CMC Quality Solutions Specialist, Jefferson Wells (H/F/X)

Contracting – Brabant Wallon The role is transversal and supports CMC Quality Leads rather than being assigned permanently to a single product. Reviewing and assessing Material of Contact documentation, including extractables & leachables data and risk assessments. Supporting complaint committee activities, including trend analysis, data challenge, deviation follow-up and preparation of solid QA positioning. Contributing to process improvement strategies for complaint management, especially in preparation for FDA inspection. Drafting or reviewing QA documents, deviations and risk-based justifications Participating in meetings with internal stakeholders (mostly in English). Challenging incoming documentation on a daily basis and providing QA decisions.
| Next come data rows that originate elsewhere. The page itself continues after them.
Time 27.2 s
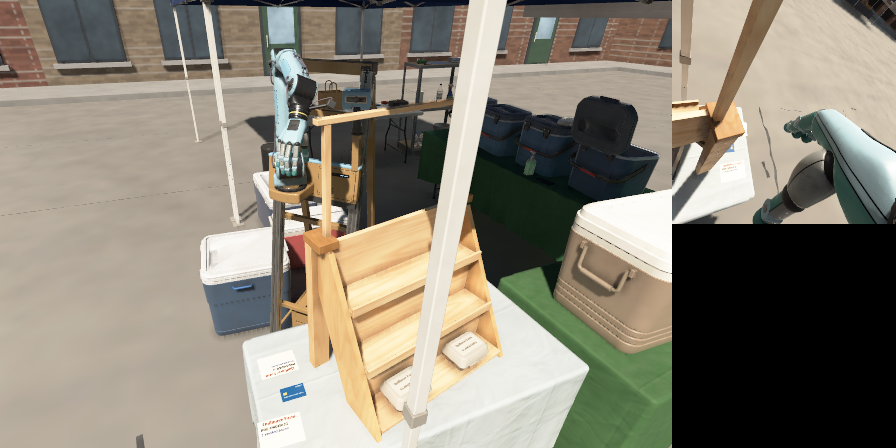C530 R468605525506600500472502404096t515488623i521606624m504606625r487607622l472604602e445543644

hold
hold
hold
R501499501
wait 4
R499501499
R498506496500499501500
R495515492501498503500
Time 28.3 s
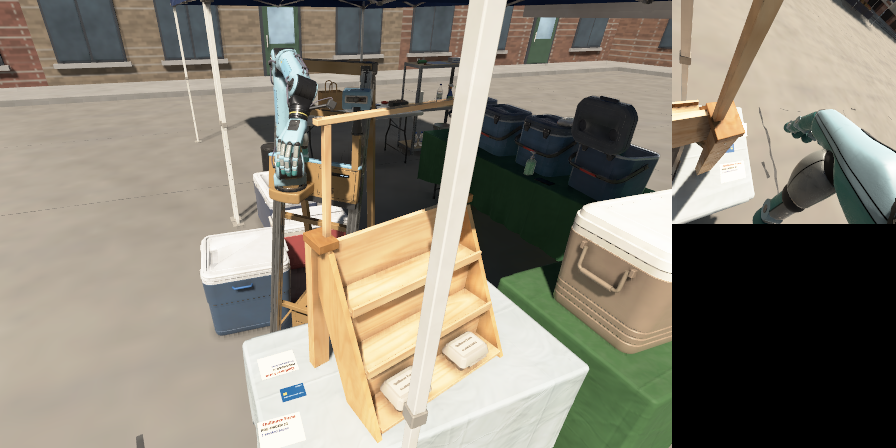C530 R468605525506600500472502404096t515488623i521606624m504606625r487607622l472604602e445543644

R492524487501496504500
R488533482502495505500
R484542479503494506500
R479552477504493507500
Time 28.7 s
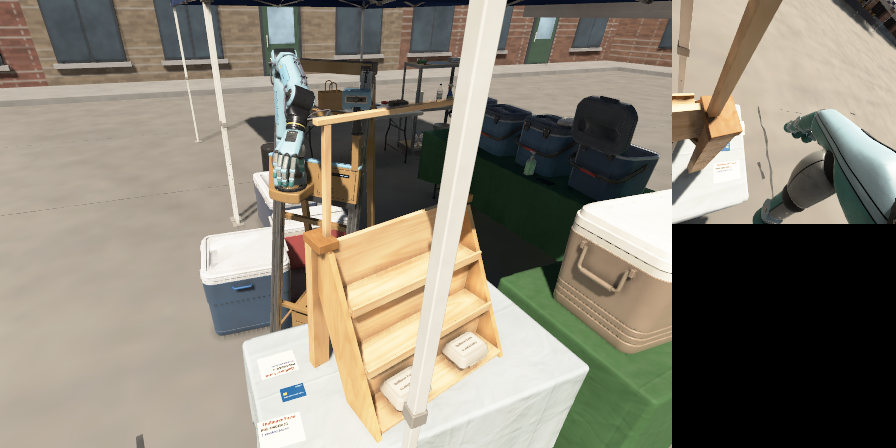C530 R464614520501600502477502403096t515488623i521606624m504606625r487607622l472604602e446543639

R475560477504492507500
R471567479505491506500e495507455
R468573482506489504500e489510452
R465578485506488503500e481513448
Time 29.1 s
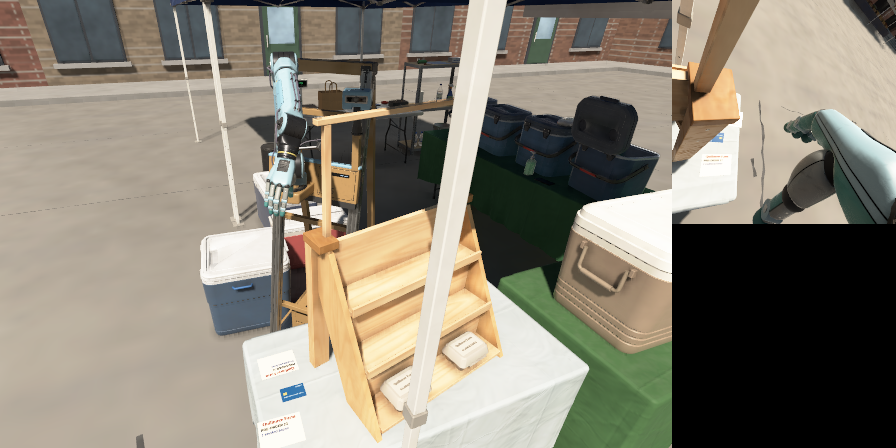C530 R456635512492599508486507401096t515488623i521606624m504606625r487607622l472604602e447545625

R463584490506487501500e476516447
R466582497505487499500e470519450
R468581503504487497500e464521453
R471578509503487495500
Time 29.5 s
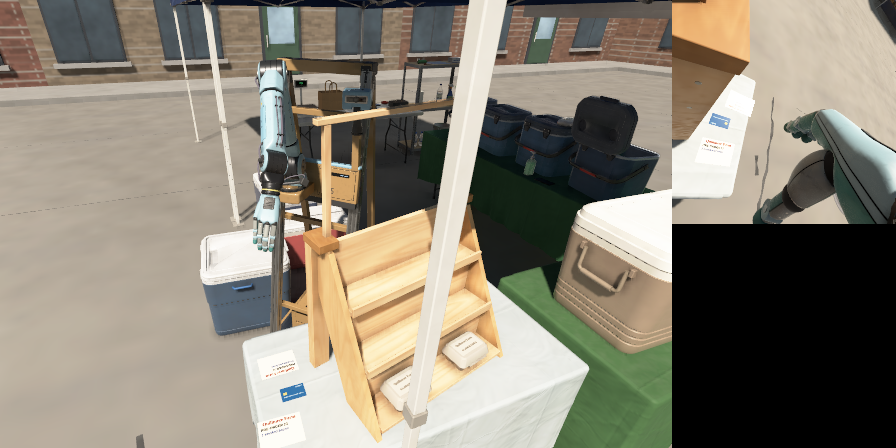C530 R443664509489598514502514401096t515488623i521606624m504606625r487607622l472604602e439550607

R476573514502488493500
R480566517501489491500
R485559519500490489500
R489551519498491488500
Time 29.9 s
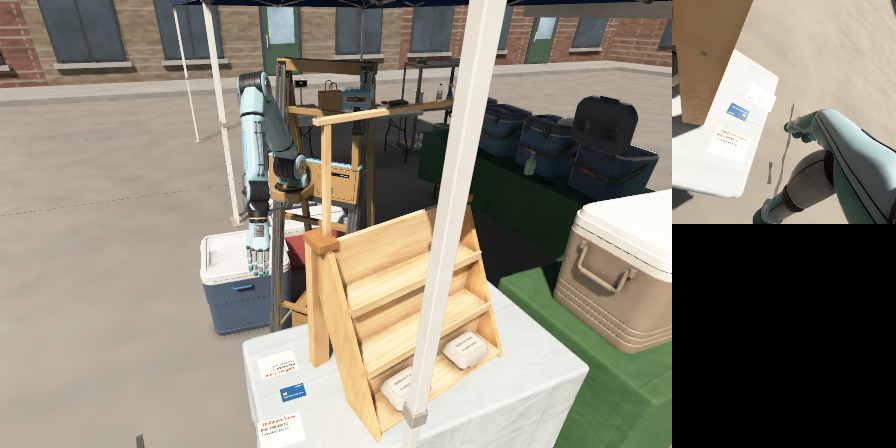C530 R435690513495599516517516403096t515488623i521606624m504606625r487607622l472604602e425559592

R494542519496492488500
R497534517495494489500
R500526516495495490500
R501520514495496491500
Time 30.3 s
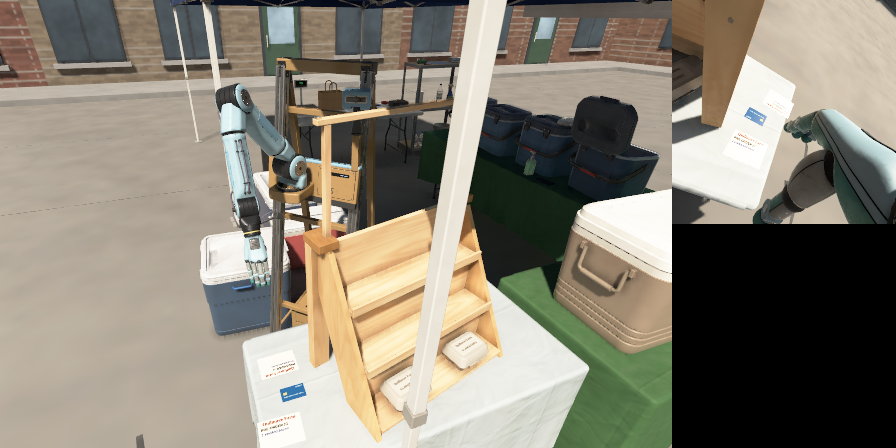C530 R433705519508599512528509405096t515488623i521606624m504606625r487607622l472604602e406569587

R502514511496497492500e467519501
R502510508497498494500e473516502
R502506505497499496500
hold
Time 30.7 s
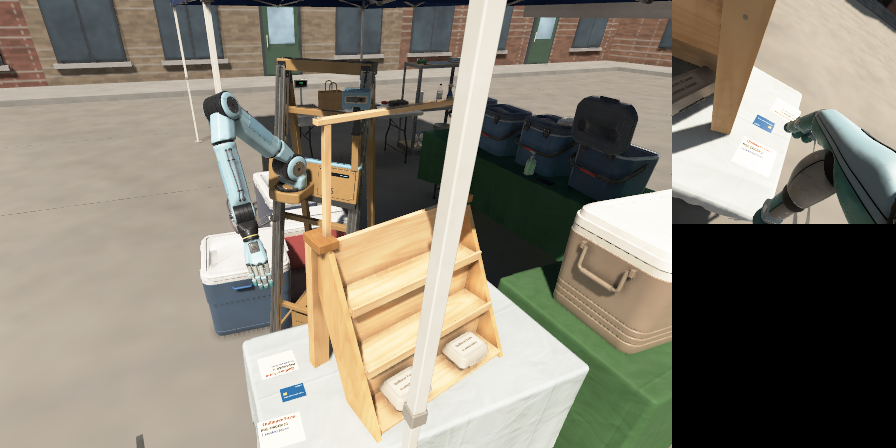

The role requires autonomy, strong critical thinking and the ability to operate in a non fully stabilized environment.

Minimum 5–8 years of relevant experience, the role is not suitable for junior profiles. Solid experience in Material of Contact (including Extractables & Leachables). Strong background in Complaint Management within a GMP / Pharma environment. Proven ability in deviation management, root cause analysis and CAPA -definition. Strong QA mindset and risk-based decision-making skills. Fluency in English & French. Ability to work autonomously and be force of proposal in evolving processes.